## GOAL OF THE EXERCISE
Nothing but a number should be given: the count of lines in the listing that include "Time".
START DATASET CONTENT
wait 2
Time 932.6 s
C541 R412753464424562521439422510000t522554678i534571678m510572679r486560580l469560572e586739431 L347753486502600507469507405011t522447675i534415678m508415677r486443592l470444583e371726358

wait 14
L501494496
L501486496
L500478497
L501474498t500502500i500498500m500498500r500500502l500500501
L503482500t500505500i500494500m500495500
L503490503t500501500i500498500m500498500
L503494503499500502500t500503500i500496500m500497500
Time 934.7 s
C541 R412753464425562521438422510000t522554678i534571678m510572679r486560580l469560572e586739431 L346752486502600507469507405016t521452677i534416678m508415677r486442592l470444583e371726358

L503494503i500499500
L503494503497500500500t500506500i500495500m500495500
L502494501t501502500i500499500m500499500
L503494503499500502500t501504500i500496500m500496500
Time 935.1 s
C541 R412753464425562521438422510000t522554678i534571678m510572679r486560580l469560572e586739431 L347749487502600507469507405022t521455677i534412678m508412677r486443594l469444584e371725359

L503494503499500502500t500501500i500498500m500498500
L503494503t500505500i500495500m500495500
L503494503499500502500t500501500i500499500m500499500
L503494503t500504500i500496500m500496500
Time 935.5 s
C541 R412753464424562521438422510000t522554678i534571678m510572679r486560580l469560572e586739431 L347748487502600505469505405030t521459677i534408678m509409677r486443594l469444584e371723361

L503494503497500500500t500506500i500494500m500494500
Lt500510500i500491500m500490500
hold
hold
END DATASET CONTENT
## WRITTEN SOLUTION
4